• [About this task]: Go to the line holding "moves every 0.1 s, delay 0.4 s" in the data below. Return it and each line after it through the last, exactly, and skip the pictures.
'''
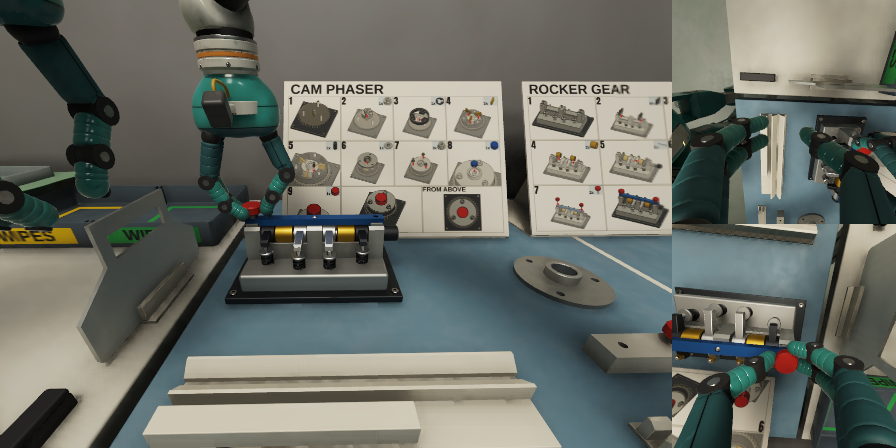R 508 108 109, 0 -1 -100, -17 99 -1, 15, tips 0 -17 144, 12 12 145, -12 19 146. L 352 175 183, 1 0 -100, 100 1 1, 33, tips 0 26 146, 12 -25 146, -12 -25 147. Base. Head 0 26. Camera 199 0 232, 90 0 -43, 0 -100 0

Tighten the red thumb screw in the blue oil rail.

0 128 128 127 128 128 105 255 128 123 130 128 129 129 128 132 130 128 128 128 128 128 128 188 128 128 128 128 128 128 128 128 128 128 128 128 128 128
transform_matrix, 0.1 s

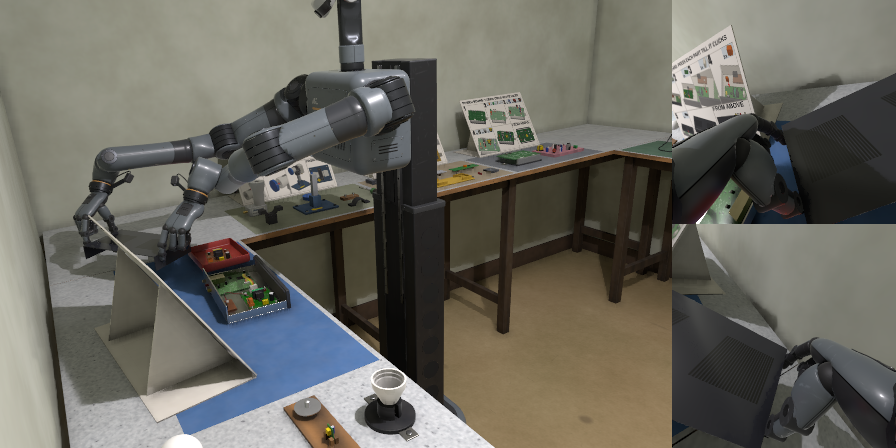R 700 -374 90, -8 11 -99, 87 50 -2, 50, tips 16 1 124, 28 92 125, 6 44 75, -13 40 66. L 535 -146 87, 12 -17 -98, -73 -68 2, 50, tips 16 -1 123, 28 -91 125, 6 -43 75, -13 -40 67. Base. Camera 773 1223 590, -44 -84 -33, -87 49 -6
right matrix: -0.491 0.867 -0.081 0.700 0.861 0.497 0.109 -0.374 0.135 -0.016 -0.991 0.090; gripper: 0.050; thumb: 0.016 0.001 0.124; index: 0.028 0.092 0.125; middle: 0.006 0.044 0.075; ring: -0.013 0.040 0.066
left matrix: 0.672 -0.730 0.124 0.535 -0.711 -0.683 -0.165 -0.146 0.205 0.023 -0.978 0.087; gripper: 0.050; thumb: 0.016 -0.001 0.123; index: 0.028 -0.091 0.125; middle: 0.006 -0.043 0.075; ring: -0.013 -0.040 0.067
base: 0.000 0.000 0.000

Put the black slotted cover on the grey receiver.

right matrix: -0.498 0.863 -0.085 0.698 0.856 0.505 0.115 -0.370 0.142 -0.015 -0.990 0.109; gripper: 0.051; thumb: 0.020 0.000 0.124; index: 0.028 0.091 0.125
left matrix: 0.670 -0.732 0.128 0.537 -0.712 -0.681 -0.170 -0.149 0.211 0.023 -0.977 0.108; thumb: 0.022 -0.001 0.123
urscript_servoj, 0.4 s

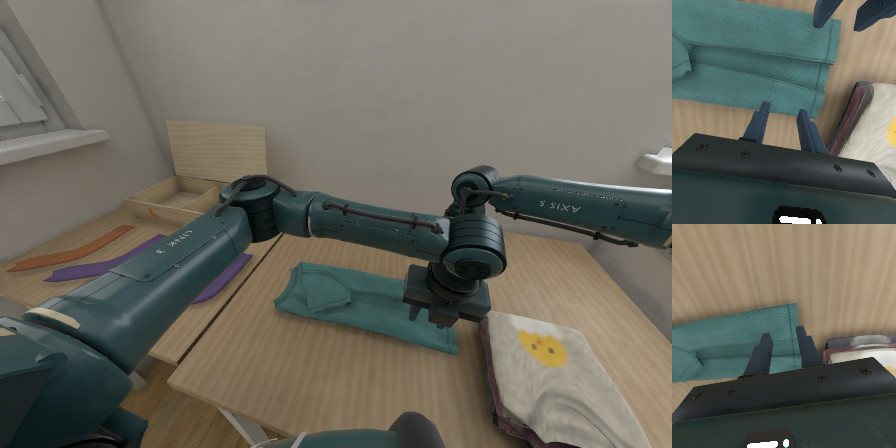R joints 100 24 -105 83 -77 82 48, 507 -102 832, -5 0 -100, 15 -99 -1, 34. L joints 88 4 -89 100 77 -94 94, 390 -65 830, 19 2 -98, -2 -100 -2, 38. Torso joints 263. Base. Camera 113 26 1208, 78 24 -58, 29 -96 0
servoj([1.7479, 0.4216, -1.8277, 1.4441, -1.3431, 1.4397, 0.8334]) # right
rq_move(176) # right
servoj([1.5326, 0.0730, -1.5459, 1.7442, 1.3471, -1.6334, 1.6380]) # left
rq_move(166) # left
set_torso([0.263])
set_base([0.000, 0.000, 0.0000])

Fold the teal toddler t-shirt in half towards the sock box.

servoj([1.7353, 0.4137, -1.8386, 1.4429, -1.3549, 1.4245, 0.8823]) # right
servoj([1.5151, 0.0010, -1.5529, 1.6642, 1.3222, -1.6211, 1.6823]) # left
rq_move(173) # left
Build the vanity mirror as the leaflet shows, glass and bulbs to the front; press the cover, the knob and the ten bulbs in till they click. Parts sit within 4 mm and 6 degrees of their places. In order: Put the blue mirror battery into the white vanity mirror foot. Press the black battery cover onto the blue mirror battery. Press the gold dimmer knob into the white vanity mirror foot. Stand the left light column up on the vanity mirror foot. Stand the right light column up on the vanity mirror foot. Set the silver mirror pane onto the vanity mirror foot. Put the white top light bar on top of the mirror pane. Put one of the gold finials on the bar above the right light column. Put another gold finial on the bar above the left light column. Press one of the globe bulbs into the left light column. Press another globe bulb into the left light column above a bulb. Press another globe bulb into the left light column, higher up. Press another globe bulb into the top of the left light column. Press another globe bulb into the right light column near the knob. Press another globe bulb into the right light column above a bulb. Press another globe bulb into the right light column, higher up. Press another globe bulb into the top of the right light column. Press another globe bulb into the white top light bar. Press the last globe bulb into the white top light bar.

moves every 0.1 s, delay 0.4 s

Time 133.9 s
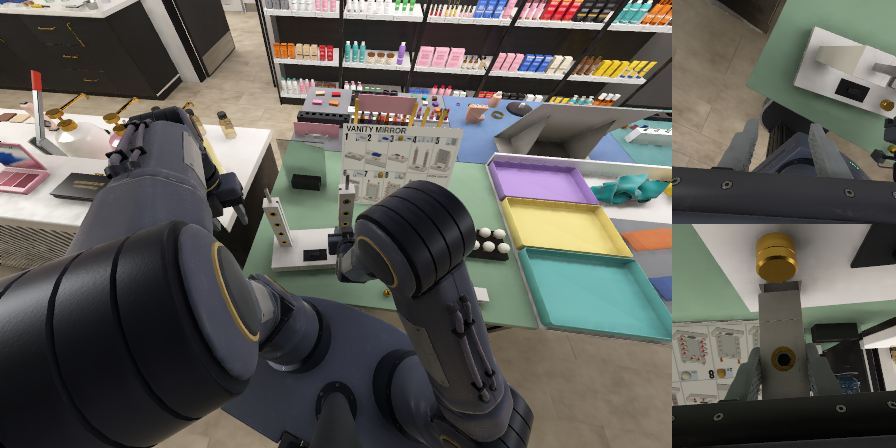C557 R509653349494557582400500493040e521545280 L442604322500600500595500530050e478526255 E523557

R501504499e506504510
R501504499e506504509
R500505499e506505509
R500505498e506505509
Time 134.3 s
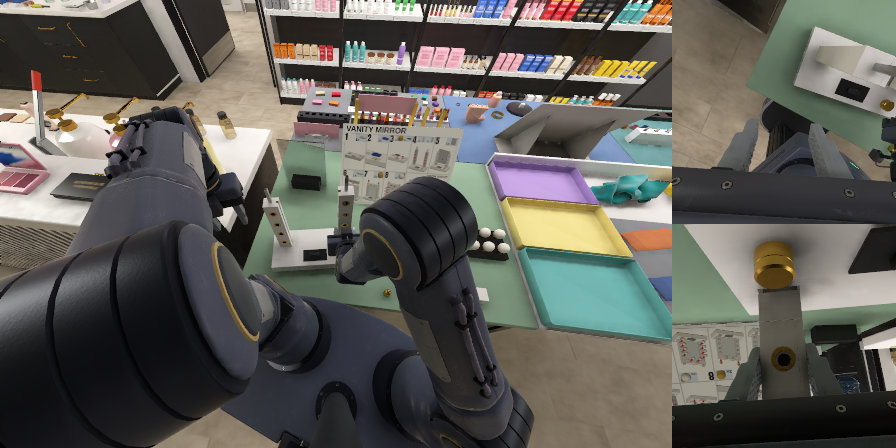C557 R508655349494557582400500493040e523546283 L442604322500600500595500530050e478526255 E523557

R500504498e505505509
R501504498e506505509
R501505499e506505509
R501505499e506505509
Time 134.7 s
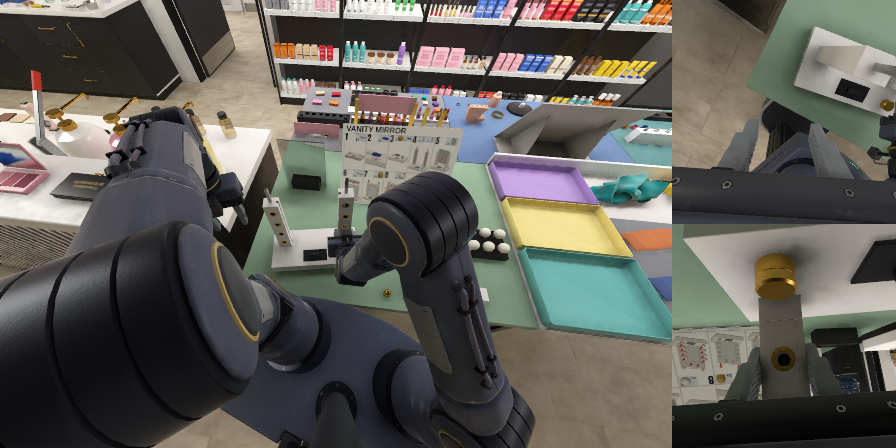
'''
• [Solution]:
moves every 0.1 s, delay 0.4 s

Time 133.9 s
C557 R509653349494557582400500493040e521545280 L442604322500600500595500530050e478526255 E523557

R501504499e506504510
R501504499e506504509
R500505499e506505509
R500505498e506505509
Time 134.3 s
C557 R508655349494557582400500493040e523546283 L442604322500600500595500530050e478526255 E523557

R500504498e505505509
R501504498e506505509
R501505499e506505509
R501505499e506505509
Time 134.7 s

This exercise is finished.